Idiarte Borda dio unos pasos, cayó de bruces y dijo claramente: Estoy muerto.
Arredondo
se entregó a las autoridades. Después declararía:
–Soy colorado y lo digo con todo orgullo. He dado muerte al Presidente, que traicionaba y mancillaba a nuestro partido. Rompí con los amigos y con la novia, para no complicarlos; no miré diarios para que nadie pueda decir que me han incitado. Este acto de justicia me pertenece. Ahora, que me juzguen.

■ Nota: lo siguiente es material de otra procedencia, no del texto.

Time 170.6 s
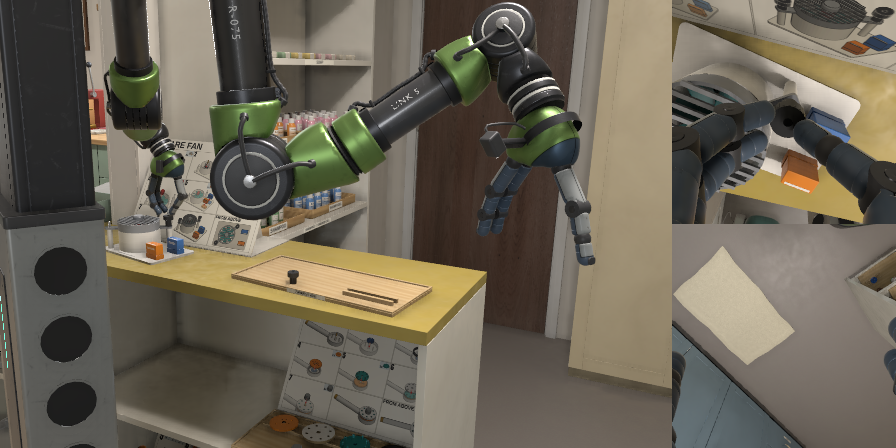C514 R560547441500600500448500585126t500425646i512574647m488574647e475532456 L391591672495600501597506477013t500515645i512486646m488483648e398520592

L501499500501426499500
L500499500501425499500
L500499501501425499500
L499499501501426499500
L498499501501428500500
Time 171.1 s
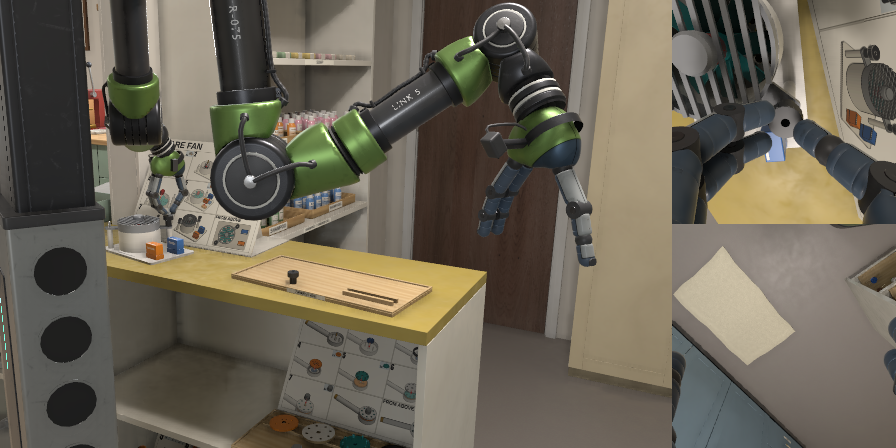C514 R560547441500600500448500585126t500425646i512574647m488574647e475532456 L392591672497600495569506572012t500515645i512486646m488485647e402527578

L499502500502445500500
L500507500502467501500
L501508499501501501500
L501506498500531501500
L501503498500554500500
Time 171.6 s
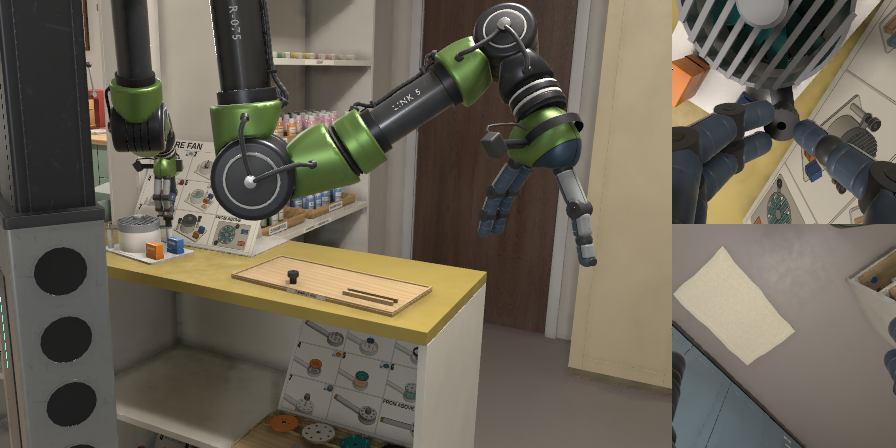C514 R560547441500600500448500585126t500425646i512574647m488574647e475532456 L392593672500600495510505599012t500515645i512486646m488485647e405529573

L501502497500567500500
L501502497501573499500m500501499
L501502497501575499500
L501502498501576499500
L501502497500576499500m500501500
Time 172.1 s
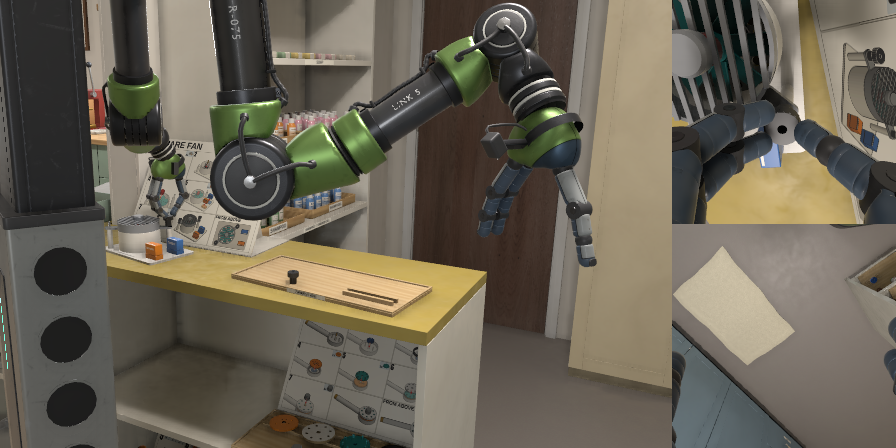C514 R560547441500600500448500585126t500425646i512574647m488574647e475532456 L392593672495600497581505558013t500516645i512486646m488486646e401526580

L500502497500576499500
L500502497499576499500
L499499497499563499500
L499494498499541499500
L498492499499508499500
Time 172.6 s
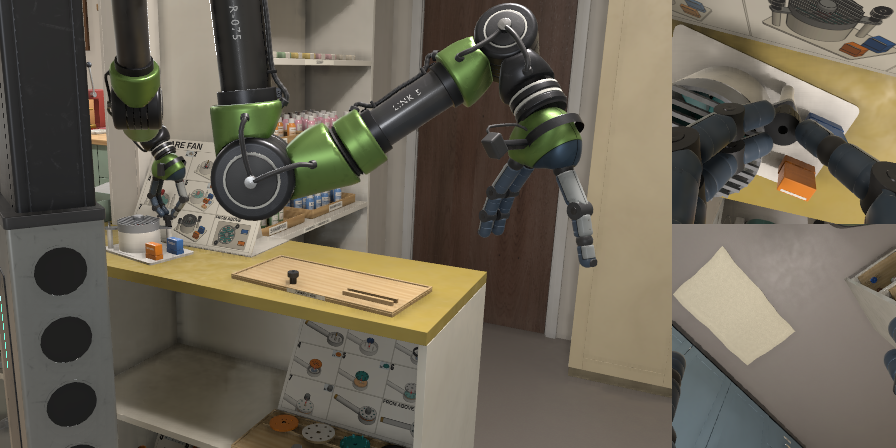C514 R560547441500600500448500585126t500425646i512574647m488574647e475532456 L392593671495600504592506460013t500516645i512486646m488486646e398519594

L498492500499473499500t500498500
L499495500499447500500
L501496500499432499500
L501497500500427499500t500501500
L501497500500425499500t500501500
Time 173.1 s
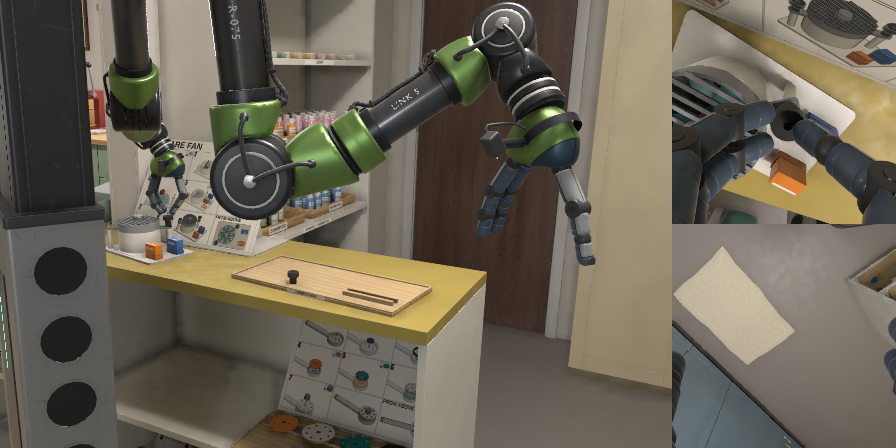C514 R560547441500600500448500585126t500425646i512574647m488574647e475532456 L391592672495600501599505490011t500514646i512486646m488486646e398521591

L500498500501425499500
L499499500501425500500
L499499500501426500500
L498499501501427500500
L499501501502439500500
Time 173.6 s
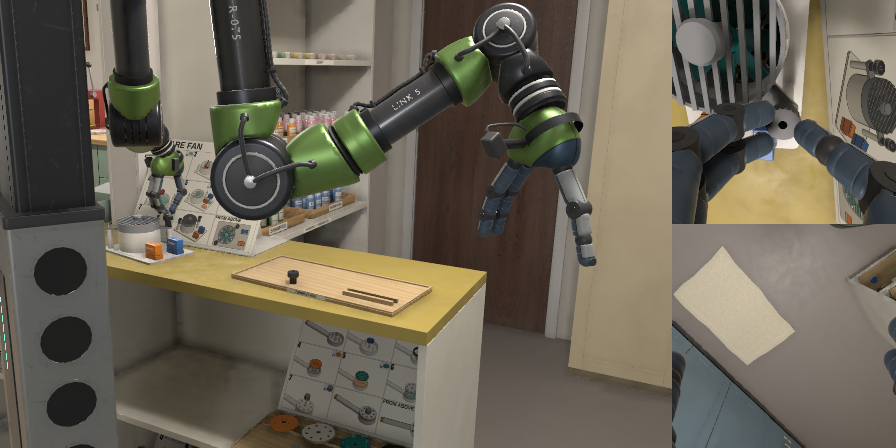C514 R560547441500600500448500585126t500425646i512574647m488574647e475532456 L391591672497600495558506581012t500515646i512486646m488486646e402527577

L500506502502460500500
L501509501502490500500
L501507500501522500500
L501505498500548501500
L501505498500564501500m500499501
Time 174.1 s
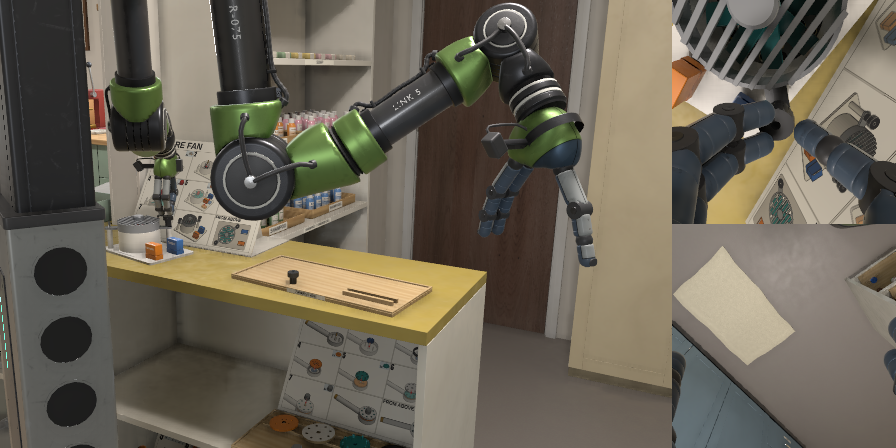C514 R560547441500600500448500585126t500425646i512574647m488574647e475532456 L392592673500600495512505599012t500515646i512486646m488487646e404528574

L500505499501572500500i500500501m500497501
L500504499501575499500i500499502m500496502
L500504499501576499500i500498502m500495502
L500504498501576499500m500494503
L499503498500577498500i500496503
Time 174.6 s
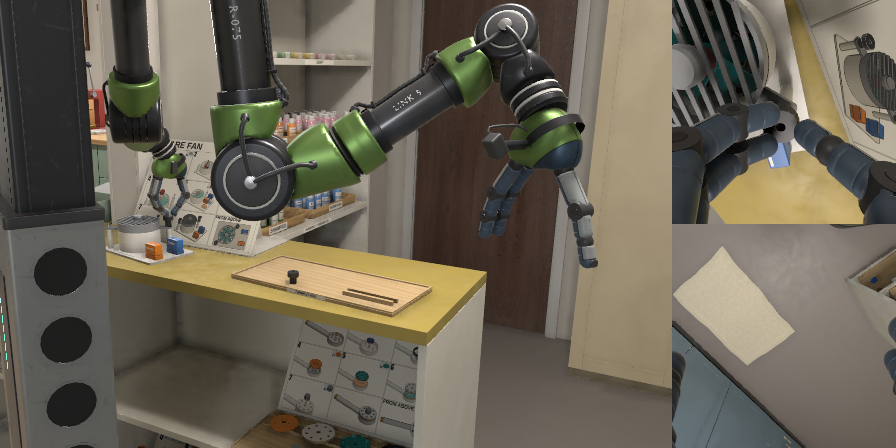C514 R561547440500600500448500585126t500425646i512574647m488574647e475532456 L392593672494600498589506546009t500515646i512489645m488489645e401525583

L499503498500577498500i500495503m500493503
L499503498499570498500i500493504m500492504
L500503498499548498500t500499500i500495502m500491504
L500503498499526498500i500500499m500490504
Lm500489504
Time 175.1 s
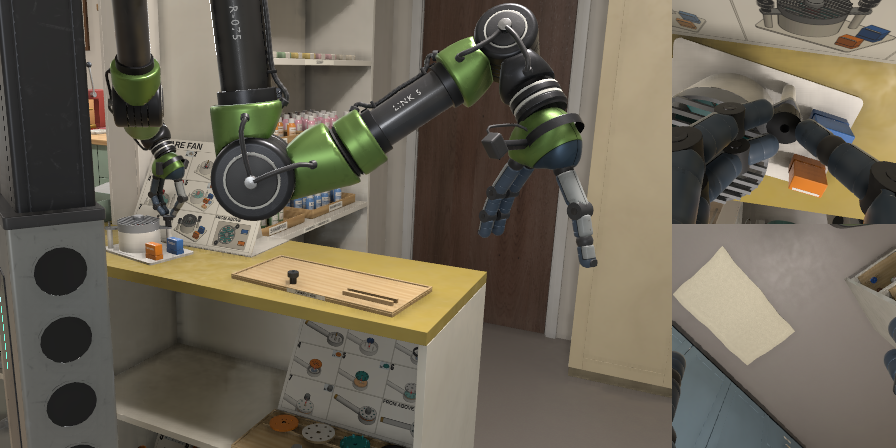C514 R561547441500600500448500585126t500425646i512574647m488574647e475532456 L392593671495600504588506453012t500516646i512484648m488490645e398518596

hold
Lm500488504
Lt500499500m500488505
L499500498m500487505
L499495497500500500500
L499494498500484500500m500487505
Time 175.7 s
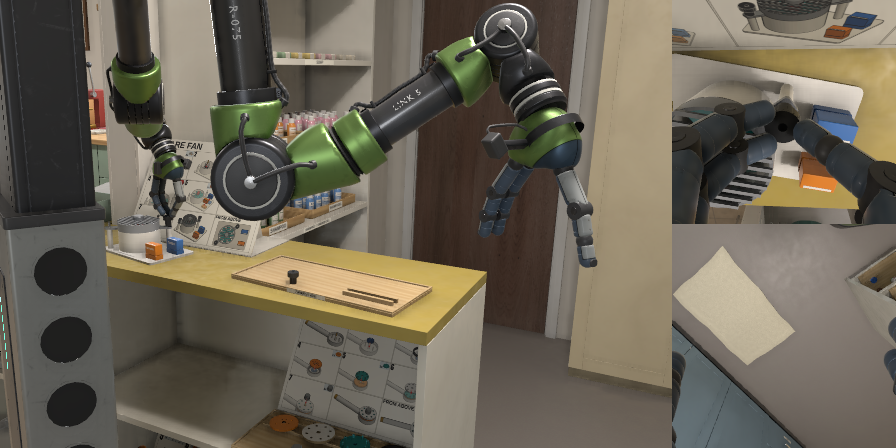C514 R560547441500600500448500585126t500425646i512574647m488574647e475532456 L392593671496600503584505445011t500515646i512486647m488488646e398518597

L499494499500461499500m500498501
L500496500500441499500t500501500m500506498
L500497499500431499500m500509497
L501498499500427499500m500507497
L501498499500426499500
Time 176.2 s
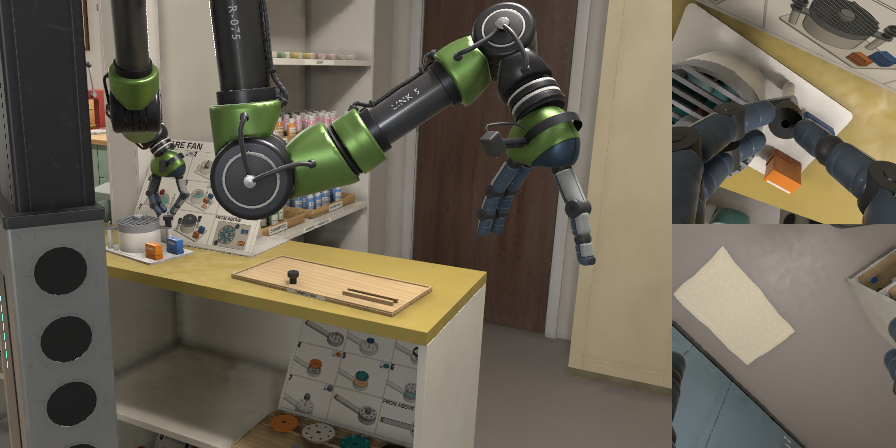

Así habrán ocurrido los hechos, aunque de un modo más complejo; así puedo soñar que ocurrieron.
***
No se equivoca Borges, los hechos fueron más complejos, pero
como señala Pablo Rocca en Revista Latinoamericana, el escritor “deja
suficientes cabos sueltos como para que el receptor pueda deducir la sospecha
del complot”. En los hechos, hubo un entorno que favoreció el magnicidio, único
(por lo menos innegable) de un presidente ocurrido en el Uruguay: Idiarte Borda
gobernó un país convulsionado por una guerra civil y por una mayoría política
que exigía su renuncia.
Pocos meses antes de su muerte, el Presidente había sufrido amenazas
con armas de fuego de un joven llamado Juan A. Ravecca, pero el diario El Día
publicó que había sido de una persona de apellido Arredondo, nombre, como
sabemos, de quien meses después sería el homicida. Si bien el magnicida asumió
la absoluta y exclusiva responsabilidad, el entorno en que ocurrió y las
denuncias de las hijas del fallecido, entre otros pormenores, alimentan la
pregunta: ¿se trató de una conspiración?